Personal information
- Born: January 25, 1974 (age 52) Niš, SR Serbia, SFR Yugoslavia

Chess career
- Country: Yugoslavia (until 1995) Greece (1995–2006) Serbia (since 2006)
- Title: Grandmaster (1993)
- FIDE rating: 2454 (July 2026)
- Peak rating: 2630 (July 2004)
- Peak ranking: No. 65 (July 2004)

= Igor Miladinović (chess player) =

Serbian chess grandmaster (born 1974)

Igor Miladinović (Игор Миладиновић; born 25 January 1974) is a Serbian chess grandmaster.

==Chess career==
Miladinović won the 1993 World Junior Chess Championship and at the end of the year was declared athlete of the Year in FR Yugoslavia (Serbia and Montenegro). In 1994 he played for FR Yugoslavia in the Moscow Olympiad, winning a bronze medal on 4th board.
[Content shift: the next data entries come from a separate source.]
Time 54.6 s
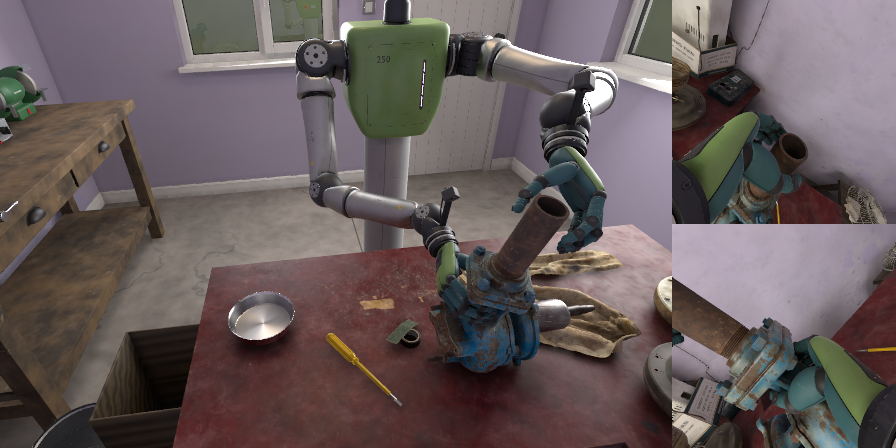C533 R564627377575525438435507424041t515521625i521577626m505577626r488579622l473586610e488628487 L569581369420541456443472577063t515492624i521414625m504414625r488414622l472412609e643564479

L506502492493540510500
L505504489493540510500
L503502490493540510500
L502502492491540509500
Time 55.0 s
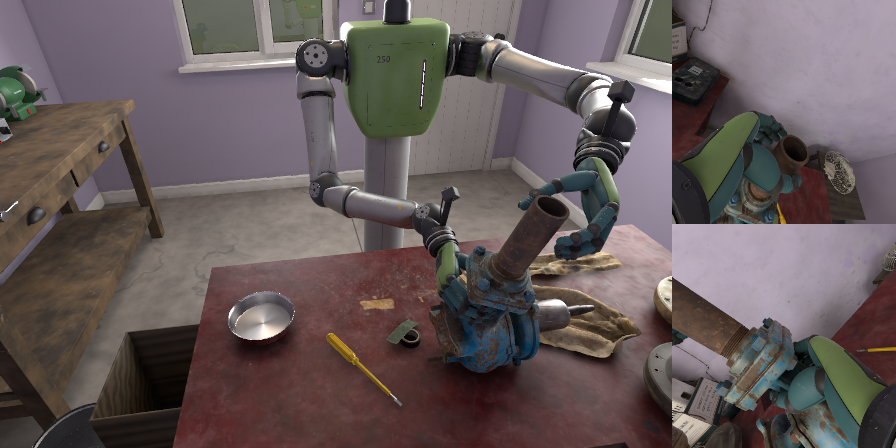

Around 1995 he moved to Greece, playing for that country in four Olympiads from 1996 to 2002. His request to again represent Serbia & Montenegro was granted by FIDE on 5 October 2005.

Miladinović was co-winner along with Joël Lautier, winning his individual game against the latter in the 6th edition of the strong invitation tournament Sigeman & Co. at Malmö 1998.

He won the 46th edition of the traditional Reggio Emilia chess tournament 2003/04 outright.

Miladinović later returned to Serbia and is affiliated with the Serbian Chess Federation.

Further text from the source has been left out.